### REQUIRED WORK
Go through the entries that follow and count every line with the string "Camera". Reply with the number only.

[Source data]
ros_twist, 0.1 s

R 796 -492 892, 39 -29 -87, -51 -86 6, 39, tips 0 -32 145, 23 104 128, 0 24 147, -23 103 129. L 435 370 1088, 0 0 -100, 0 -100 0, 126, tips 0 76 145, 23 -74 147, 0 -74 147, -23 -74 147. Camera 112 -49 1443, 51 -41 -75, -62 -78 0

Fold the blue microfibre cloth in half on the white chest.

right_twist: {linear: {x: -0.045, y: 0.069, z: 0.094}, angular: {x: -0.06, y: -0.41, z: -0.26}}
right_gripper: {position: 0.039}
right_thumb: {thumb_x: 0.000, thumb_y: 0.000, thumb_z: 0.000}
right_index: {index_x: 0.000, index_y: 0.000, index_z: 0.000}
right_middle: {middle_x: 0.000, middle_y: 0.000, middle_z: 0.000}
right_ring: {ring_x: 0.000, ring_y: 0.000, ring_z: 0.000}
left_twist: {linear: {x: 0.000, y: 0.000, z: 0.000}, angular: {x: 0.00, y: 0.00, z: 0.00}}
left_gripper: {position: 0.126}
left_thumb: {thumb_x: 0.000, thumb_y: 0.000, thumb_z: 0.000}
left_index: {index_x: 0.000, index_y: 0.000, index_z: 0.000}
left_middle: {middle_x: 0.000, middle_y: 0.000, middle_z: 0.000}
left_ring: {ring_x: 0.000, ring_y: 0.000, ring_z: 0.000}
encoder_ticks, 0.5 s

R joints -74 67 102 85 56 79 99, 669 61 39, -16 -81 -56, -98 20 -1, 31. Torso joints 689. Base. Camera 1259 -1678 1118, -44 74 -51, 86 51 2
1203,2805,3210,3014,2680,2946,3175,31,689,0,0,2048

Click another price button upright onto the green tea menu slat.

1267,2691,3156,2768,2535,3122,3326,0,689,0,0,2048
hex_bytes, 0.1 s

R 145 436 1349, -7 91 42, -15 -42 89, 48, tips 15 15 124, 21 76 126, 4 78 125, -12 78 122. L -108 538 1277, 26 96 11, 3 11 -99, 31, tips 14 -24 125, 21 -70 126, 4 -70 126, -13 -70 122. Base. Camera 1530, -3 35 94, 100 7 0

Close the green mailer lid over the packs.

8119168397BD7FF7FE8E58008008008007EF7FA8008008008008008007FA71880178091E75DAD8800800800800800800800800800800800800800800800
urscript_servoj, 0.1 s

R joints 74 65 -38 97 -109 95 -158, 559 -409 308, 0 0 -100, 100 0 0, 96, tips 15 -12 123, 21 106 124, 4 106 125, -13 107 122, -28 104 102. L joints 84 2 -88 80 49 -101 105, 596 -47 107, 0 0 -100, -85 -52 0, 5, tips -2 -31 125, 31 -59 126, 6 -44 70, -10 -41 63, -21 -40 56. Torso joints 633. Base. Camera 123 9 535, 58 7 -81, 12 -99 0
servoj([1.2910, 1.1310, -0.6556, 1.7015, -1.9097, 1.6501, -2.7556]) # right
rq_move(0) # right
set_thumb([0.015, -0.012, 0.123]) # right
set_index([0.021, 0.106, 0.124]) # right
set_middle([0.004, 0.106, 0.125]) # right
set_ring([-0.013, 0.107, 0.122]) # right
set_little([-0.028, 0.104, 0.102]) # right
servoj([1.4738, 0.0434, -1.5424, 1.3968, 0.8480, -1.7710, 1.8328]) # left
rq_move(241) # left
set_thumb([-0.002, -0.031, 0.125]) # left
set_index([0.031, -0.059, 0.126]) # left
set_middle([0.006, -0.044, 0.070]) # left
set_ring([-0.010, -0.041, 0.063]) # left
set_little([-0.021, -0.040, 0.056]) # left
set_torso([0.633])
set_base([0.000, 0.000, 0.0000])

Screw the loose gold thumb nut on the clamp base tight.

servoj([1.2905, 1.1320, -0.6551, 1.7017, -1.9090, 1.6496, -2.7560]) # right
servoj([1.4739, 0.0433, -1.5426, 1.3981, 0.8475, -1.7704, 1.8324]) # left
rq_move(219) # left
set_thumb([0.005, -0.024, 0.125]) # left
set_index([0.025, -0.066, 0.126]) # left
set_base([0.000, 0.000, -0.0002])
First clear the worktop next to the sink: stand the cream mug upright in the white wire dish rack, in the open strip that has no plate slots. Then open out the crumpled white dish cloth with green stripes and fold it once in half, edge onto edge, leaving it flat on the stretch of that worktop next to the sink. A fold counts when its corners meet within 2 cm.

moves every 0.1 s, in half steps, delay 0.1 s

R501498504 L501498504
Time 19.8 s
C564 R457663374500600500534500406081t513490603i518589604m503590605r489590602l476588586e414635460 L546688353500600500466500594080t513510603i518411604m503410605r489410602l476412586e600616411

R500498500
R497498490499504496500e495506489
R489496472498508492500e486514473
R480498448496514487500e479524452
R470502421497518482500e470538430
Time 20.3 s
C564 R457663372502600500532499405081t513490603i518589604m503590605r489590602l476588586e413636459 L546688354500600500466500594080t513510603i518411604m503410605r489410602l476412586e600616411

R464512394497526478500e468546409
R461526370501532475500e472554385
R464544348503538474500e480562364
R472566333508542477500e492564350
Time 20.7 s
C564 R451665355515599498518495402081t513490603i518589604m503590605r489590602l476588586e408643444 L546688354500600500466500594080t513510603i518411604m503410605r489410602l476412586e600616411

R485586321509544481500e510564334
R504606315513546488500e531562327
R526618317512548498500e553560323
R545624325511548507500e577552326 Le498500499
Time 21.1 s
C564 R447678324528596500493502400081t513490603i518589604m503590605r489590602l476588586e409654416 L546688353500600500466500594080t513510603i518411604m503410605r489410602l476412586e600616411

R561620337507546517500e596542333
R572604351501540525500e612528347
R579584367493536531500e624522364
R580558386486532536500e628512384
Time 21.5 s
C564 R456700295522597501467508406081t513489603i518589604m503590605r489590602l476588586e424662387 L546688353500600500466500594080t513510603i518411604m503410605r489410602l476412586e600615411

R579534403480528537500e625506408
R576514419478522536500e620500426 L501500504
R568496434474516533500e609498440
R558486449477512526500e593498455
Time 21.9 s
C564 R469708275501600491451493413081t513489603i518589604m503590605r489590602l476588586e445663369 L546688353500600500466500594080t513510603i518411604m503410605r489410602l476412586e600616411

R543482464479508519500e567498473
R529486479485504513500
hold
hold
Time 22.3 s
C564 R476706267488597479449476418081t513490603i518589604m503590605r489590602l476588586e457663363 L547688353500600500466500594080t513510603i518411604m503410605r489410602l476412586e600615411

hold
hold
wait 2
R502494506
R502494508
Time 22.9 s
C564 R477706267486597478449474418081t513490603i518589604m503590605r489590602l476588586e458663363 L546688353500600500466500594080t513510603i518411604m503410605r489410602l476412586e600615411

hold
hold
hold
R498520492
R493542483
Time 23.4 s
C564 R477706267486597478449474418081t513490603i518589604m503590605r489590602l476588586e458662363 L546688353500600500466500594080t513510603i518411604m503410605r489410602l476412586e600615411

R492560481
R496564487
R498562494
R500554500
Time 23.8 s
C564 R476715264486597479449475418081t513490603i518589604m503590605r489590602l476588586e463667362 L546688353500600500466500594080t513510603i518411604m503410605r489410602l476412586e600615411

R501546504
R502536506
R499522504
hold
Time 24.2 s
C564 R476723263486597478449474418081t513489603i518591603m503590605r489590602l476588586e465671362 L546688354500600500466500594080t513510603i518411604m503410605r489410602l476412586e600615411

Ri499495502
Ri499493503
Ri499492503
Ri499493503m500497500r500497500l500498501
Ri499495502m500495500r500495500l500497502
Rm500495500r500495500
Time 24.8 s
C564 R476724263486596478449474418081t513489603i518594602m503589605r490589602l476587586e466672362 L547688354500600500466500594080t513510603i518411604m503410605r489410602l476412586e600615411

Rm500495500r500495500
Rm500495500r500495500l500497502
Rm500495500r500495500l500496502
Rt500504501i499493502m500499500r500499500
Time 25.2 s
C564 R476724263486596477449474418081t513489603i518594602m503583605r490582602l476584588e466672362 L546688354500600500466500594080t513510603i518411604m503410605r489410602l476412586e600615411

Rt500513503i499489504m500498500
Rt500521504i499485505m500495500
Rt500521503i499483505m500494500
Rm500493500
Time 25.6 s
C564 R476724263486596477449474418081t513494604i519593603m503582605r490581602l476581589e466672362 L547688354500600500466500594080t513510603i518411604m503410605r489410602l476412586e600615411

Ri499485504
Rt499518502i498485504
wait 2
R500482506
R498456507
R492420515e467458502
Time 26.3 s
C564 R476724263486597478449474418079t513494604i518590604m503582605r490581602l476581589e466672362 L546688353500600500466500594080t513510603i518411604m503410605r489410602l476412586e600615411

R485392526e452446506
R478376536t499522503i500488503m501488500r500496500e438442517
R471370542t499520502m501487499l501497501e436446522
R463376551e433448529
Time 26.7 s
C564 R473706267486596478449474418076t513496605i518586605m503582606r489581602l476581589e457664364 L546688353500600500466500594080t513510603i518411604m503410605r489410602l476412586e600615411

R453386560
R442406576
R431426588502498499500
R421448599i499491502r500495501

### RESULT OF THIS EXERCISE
4